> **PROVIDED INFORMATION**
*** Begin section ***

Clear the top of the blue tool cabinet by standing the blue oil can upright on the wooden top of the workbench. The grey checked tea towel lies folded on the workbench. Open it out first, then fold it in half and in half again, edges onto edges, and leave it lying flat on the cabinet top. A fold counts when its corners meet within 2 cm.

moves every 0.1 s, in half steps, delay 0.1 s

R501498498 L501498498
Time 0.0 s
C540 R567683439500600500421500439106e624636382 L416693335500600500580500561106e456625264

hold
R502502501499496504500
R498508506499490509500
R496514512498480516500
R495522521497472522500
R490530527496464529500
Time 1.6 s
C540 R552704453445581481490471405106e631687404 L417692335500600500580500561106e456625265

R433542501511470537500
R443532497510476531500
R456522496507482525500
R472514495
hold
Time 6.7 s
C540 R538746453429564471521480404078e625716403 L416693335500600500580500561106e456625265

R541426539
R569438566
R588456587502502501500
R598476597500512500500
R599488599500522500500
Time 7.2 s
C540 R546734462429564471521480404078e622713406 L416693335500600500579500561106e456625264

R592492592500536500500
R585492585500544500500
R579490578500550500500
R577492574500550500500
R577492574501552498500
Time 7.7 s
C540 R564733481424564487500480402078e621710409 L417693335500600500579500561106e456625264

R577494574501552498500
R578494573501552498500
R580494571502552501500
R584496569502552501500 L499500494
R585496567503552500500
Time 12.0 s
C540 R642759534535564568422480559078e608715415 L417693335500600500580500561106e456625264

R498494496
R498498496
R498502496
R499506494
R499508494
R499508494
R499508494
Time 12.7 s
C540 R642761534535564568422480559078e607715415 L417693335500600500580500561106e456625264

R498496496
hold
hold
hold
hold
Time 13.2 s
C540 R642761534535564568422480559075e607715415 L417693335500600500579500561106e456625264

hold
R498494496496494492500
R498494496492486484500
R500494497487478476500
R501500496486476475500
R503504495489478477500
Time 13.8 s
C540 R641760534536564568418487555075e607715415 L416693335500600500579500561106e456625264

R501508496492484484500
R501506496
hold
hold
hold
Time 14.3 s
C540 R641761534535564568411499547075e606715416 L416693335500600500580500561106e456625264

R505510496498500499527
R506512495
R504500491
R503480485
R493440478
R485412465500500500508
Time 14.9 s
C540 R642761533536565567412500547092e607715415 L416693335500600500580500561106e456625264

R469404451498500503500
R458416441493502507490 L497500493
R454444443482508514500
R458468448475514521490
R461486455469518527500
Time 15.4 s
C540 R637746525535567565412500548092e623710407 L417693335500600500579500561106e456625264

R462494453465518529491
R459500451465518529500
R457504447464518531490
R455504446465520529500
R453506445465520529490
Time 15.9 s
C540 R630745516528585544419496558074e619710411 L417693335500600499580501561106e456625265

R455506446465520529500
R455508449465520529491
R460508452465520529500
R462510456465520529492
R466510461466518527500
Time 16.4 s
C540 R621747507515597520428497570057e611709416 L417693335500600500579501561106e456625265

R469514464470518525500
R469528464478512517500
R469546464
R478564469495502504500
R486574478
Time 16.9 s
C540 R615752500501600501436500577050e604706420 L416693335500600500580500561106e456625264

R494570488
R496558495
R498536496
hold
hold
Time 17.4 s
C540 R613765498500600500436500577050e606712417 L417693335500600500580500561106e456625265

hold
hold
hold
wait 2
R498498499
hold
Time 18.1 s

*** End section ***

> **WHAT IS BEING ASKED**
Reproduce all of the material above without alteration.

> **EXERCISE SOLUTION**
Clear the top of the blue tool cabinet by standing the blue oil can upright on the wooden top of the workbench. The grey checked tea towel lies folded on the workbench. Open it out first, then fold it in half and in half again, edges onto edges, and leave it lying flat on the cabinet top. A fold counts when its corners meet within 2 cm.

moves every 0.1 s, in half steps, delay 0.1 s

R501498498 L501498498
Time 0.0 s
C540 R567683439500600500421500439106e624636382 L416693335500600500580500561106e456625264

hold
R502502501499496504500
R498508506499490509500
R496514512498480516500
R495522521497472522500
R490530527496464529500
Time 1.6 s
C540 R552704453445581481490471405106e631687404 L417692335500600500580500561106e456625265

R433542501511470537500
R443532497510476531500
R456522496507482525500
R472514495
hold
Time 6.7 s
C540 R538746453429564471521480404078e625716403 L416693335500600500580500561106e456625265

R541426539
R569438566
R588456587502502501500
R598476597500512500500
R599488599500522500500
Time 7.2 s
C540 R546734462429564471521480404078e622713406 L416693335500600500579500561106e456625264

R592492592500536500500
R585492585500544500500
R579490578500550500500
R577492574500550500500
R577492574501552498500
Time 7.7 s
C540 R564733481424564487500480402078e621710409 L417693335500600500579500561106e456625264

R577494574501552498500
R578494573501552498500
R580494571502552501500
R584496569502552501500 L499500494
R585496567503552500500
Time 12.0 s
C540 R642759534535564568422480559078e608715415 L417693335500600500580500561106e456625264

R498494496
R498498496
R498502496
R499506494
R499508494
R499508494
R499508494
Time 12.7 s
C540 R642761534535564568422480559078e607715415 L417693335500600500580500561106e456625264

R498496496
hold
hold
hold
hold
Time 13.2 s
C540 R642761534535564568422480559075e607715415 L417693335500600500579500561106e456625264

hold
R498494496496494492500
R498494496492486484500
R500494497487478476500
R501500496486476475500
R503504495489478477500
Time 13.8 s
C540 R641760534536564568418487555075e607715415 L416693335500600500579500561106e456625264

R501508496492484484500
R501506496
hold
hold
hold
Time 14.3 s
C540 R641761534535564568411499547075e606715416 L416693335500600500580500561106e456625264

R505510496498500499527
R506512495
R504500491
R503480485
R493440478
R485412465500500500508
Time 14.9 s
C540 R642761533536565567412500547092e607715415 L416693335500600500580500561106e456625264

R469404451498500503500
R458416441493502507490 L497500493
R454444443482508514500
R458468448475514521490
R461486455469518527500
Time 15.4 s
C540 R637746525535567565412500548092e623710407 L417693335500600500579500561106e456625264

R462494453465518529491
R459500451465518529500
R457504447464518531490
R455504446465520529500
R453506445465520529490
Time 15.9 s
C540 R630745516528585544419496558074e619710411 L417693335500600499580501561106e456625265

R455506446465520529500
R455508449465520529491
R460508452465520529500
R462510456465520529492
R466510461466518527500
Time 16.4 s
C540 R621747507515597520428497570057e611709416 L417693335500600500579501561106e456625265

R469514464470518525500
R469528464478512517500
R469546464
R478564469495502504500
R486574478
Time 16.9 s
C540 R615752500501600501436500577050e604706420 L416693335500600500580500561106e456625264

R494570488
R496558495
R498536496
hold
hold
Time 17.4 s
C540 R613765498500600500436500577050e606712417 L417693335500600500580500561106e456625265

hold
hold
hold
wait 2
R498498499
hold
Time 18.1 s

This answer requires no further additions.